Sono trascorsi quattro anni e il collettivo di Reykjavík dà alle stampe il nuovo lavoro dal titolo “Fever dream”. Un periodo d’attesa piuttosto lungo, in cui la band si è presa tutto il tempo necessario per pensare a come collocarsi nel music business. L’apertura è affidata a “Alligator” perfetto singolo guida, molto epico che ricorda certe cose degli Arcade Fire, mentre il resto del lavoro non è più in quella terra di confine tra folk e pop come fu il pezzo “Little talks”. I fiati sono spariti e con loro quella cifra stilistica che li contraddistingueva.
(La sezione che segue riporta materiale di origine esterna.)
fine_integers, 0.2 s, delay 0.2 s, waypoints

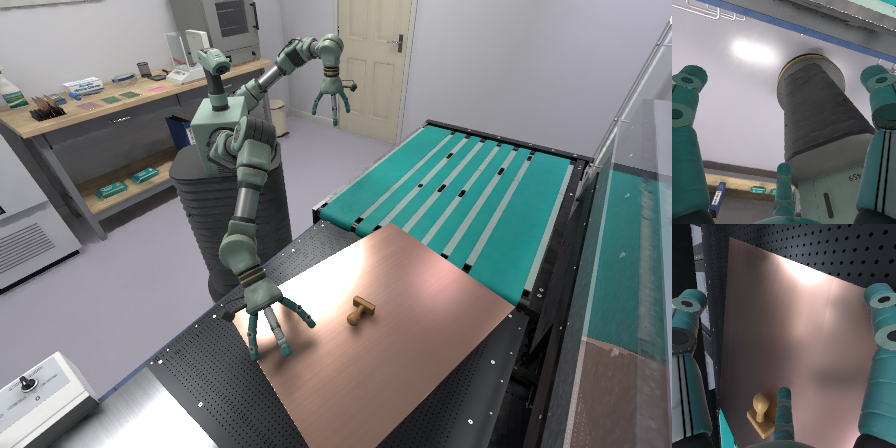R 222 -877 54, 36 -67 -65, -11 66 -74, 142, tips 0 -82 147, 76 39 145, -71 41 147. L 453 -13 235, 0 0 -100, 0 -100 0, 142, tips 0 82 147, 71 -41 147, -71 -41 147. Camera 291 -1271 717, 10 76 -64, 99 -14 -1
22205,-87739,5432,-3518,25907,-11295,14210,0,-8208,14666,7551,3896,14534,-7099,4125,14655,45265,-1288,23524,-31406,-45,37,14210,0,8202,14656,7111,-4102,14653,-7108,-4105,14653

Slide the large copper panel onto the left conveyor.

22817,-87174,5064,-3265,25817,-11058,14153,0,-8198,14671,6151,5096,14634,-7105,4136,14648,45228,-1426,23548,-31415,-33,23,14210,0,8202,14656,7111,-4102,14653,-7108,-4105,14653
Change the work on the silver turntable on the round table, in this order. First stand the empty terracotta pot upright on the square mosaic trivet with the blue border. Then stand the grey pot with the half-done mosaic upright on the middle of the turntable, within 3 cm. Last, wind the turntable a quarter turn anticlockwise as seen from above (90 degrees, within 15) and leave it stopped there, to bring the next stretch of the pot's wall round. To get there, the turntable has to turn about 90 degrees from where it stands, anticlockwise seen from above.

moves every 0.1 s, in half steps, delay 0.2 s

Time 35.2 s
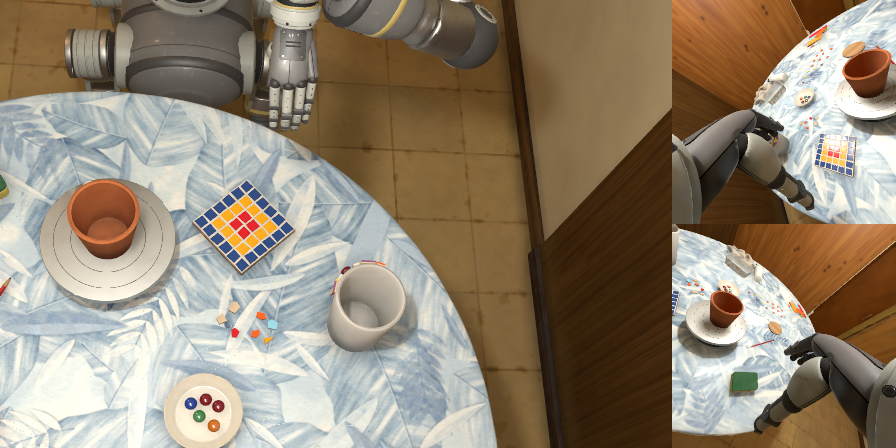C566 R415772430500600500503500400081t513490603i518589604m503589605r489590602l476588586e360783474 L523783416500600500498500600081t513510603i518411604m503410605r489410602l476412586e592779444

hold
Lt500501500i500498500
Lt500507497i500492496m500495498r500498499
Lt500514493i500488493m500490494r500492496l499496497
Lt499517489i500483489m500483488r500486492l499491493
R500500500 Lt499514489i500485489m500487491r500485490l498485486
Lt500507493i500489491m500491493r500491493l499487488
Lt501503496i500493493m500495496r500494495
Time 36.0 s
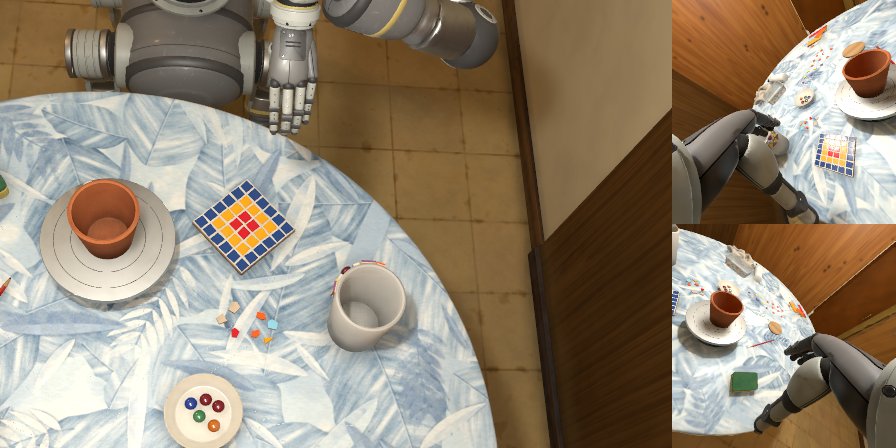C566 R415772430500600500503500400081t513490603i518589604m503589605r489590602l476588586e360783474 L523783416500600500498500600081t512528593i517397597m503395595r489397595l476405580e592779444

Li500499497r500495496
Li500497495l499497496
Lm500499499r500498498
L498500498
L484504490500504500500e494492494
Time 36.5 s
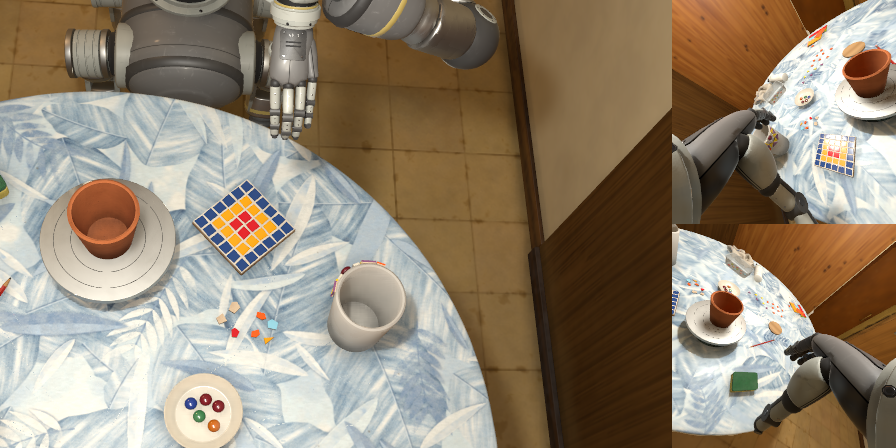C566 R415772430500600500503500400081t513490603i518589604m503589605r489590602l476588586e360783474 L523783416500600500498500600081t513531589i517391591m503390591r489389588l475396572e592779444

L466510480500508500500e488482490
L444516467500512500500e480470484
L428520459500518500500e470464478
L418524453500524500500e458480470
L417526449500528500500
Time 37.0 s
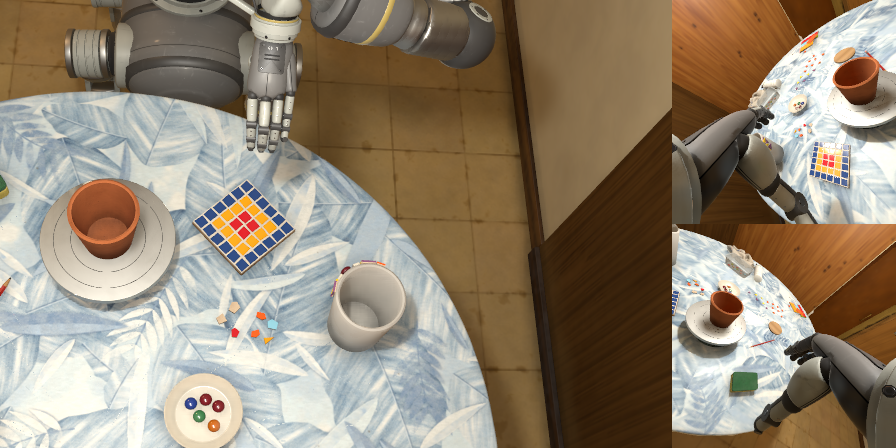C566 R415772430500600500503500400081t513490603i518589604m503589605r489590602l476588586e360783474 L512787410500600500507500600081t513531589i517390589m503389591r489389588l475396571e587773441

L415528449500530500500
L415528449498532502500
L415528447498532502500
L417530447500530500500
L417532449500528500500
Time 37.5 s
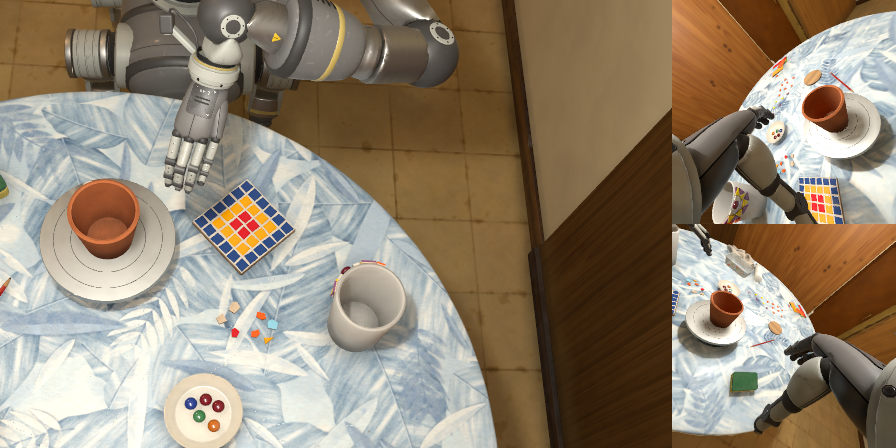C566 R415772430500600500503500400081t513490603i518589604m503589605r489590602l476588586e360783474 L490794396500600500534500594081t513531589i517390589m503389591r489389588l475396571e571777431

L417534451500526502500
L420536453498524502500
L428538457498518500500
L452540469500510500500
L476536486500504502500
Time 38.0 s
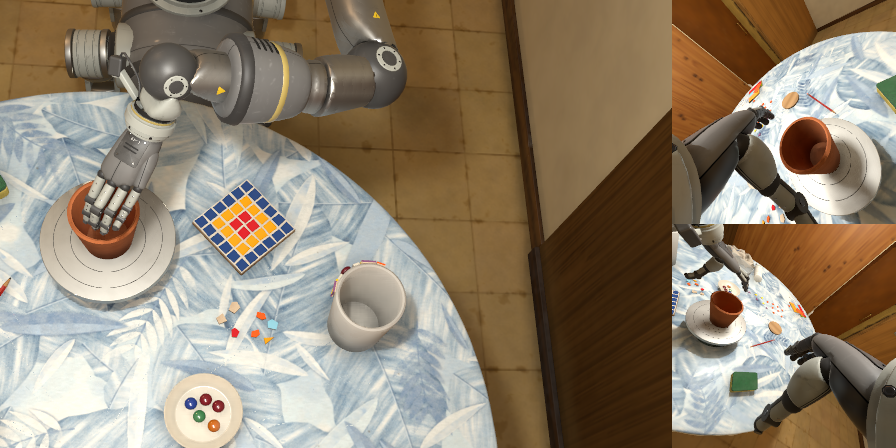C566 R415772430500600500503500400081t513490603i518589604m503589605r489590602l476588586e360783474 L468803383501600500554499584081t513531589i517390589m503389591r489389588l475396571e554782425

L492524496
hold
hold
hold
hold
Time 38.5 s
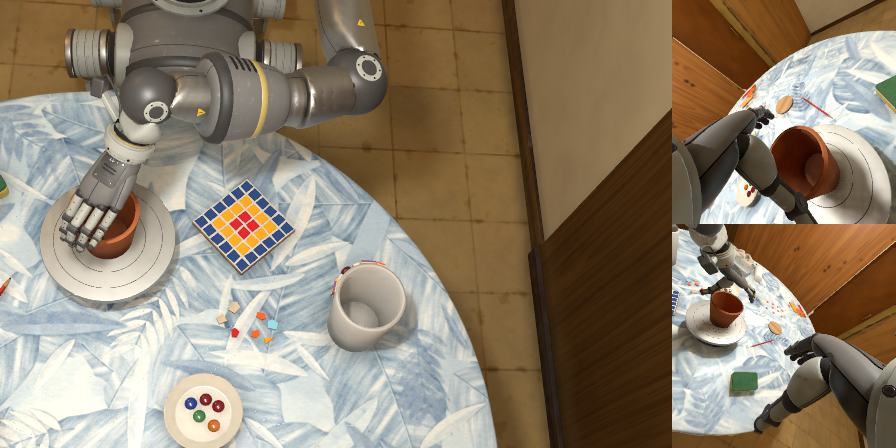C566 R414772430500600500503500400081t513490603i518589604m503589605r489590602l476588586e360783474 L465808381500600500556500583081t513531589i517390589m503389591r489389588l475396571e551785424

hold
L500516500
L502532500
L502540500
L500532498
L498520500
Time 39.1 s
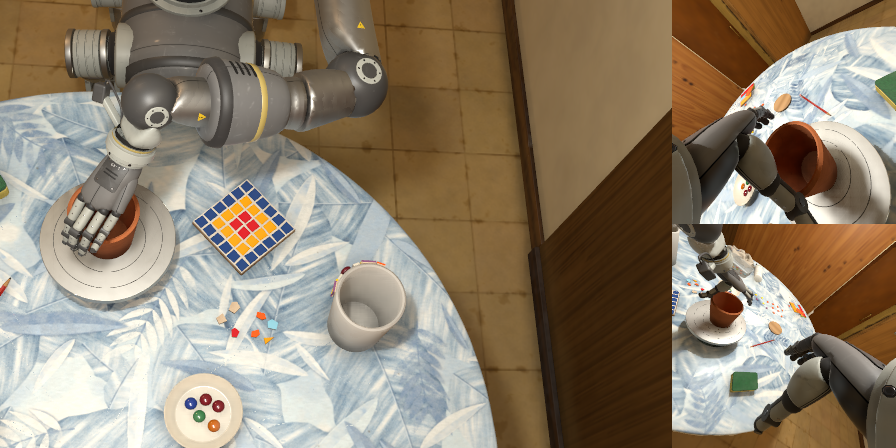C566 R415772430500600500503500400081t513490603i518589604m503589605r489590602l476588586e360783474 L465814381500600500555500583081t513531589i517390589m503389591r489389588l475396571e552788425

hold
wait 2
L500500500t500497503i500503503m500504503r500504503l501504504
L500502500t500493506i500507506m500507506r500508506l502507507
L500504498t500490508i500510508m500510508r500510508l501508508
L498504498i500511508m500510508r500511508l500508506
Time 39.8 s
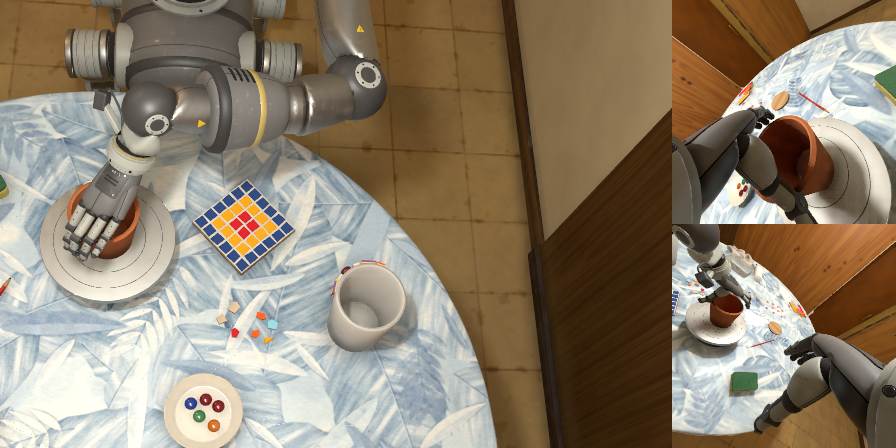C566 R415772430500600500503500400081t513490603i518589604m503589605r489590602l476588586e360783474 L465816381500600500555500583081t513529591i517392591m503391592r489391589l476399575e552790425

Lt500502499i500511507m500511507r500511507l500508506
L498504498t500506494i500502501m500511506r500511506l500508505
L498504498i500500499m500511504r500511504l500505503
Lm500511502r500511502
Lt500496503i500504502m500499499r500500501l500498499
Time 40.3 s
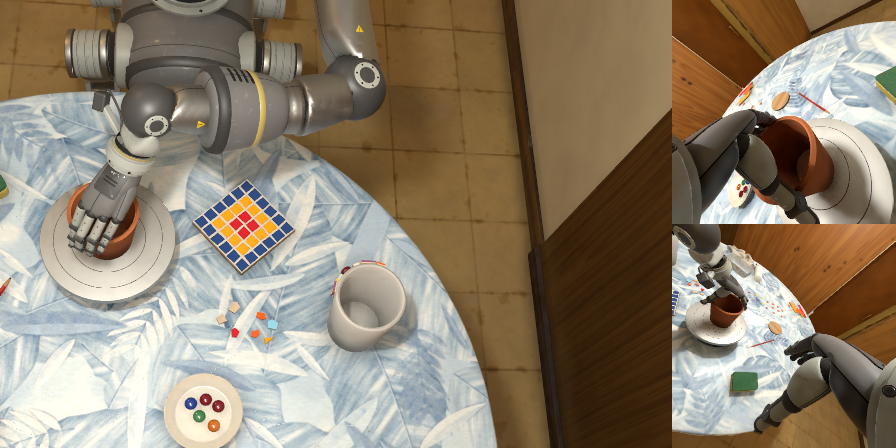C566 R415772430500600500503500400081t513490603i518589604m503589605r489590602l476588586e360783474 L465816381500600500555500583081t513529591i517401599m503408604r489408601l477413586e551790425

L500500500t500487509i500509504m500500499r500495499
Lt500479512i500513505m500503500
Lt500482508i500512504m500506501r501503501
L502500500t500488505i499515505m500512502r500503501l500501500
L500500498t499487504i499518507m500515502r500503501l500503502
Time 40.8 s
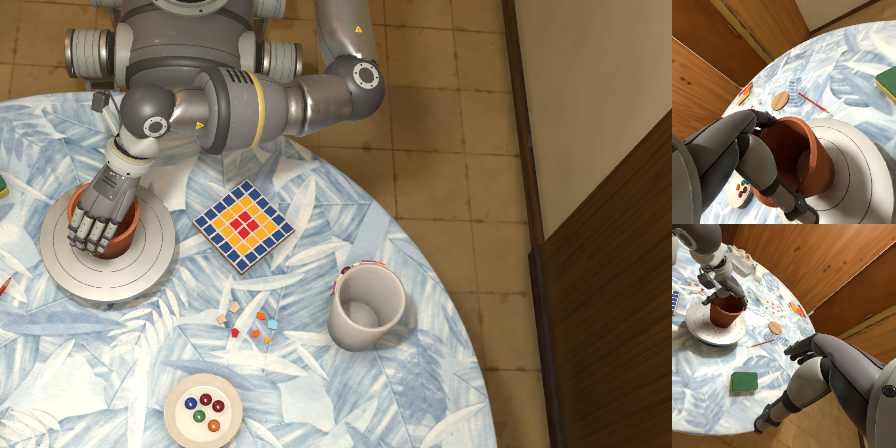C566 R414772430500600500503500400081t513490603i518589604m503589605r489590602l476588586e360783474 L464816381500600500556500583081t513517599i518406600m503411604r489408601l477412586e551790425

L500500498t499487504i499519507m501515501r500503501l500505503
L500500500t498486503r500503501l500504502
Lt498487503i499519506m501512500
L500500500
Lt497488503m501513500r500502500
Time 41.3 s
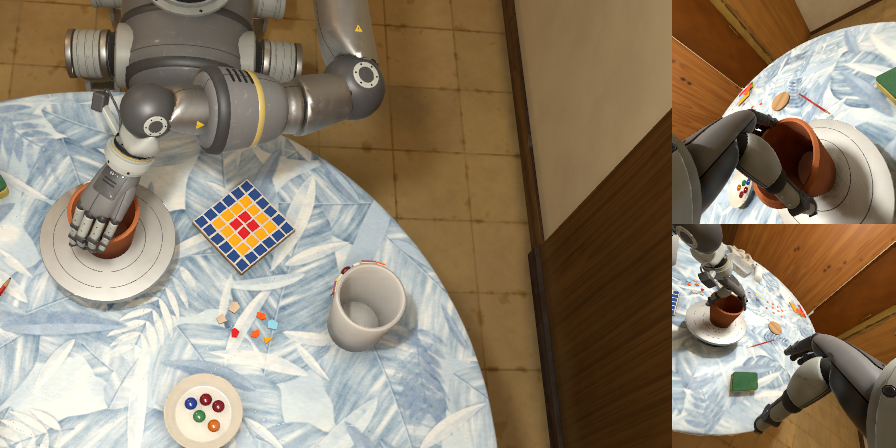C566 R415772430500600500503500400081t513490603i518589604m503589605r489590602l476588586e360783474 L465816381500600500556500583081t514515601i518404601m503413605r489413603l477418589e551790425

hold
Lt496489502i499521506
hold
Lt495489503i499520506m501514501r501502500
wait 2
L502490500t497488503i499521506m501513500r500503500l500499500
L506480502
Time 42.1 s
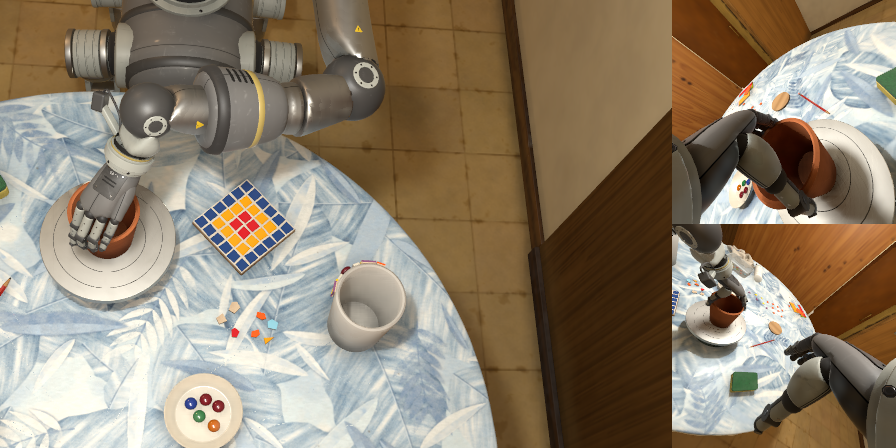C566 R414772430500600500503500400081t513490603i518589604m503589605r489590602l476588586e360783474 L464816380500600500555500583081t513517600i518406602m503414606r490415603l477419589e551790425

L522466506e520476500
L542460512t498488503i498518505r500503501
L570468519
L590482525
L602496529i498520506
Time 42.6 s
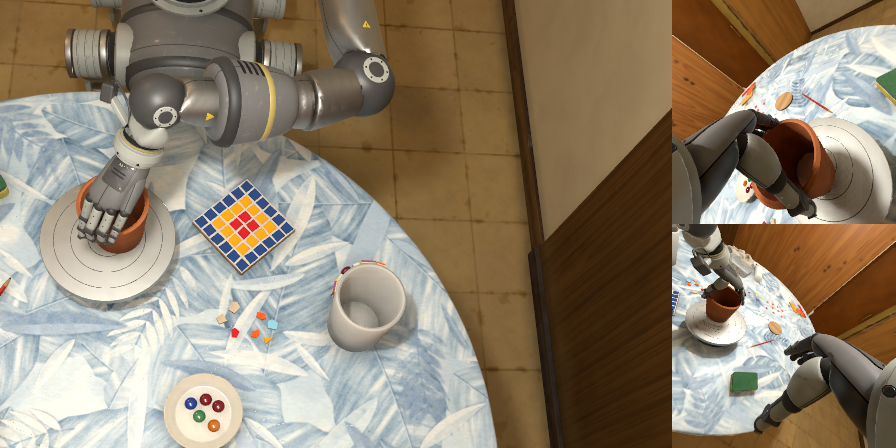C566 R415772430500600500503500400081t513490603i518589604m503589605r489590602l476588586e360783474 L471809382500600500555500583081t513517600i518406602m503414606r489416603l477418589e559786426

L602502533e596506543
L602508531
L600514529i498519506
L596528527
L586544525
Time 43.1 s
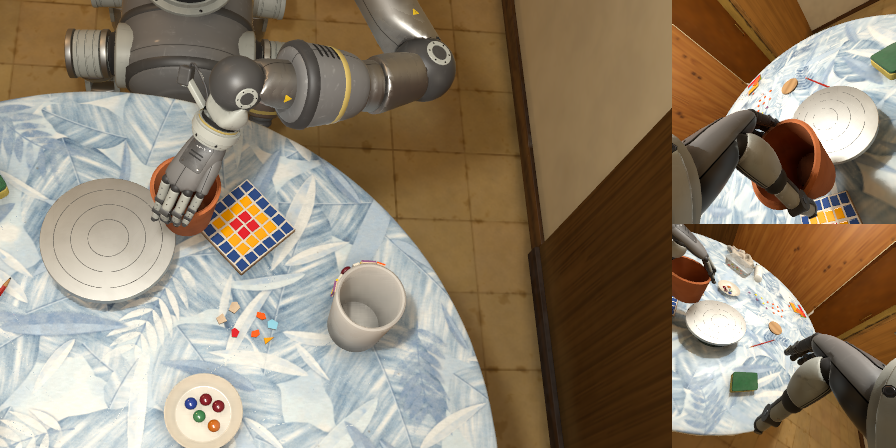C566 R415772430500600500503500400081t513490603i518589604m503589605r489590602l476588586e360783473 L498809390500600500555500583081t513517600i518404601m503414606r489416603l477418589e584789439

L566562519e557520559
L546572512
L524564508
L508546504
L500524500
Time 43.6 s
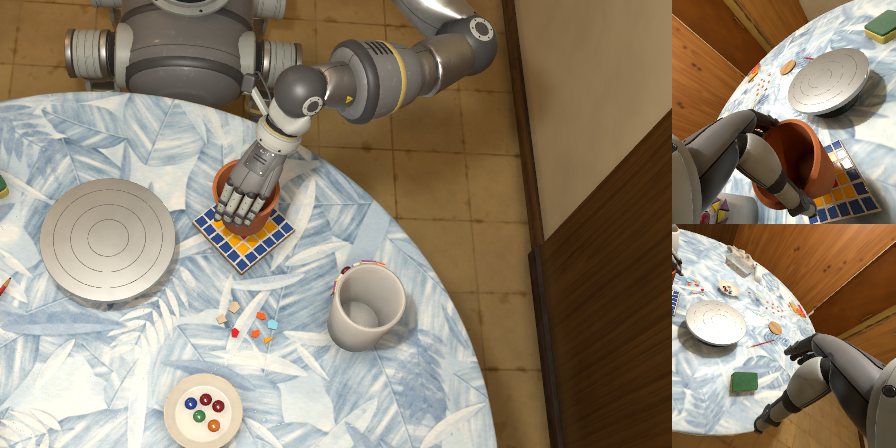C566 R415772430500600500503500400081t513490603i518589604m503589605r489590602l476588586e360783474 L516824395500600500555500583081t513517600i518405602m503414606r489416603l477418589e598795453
Nanna Bryndís Hilmarsdóttir – qui anche produttrice al fianco di Rich Costey (Vampire Weekend, Cvrches) – e Ragnar þórhallsson hanno composto una serie di potenziali singoli costruiti ad arte per intensi passaggi radiofonici. A volte il giochino riesce, come nella sopraccitata “Alligator”, altre volte mostra la corda come in “Stuck in gravity” che anche dopo ripetuti ascolti fatica ad essere ricordata. La ricerca continua di un suono moderno e iperprodotto non riesce a liberare le melodie oppure nasconde pecche in fase di scrittura. Il meglio risiede in “Vulture Vulture”, il cui ritornello catchy se non altro porta a casa la sufficienza, e “Wars”, discreta composizione dai vaghi richiami neworderiani; così come dai toni parecchio 80s risulta essere “Wild Roses”; e c’è poi “Waiting For The Snow”, che si configura come un curioso esperimento dagli echi quasi ambient.
Un album transitorio, che forse avrà successo nel mainstream, ma che lascia dubbi sul futuro della formazione!!!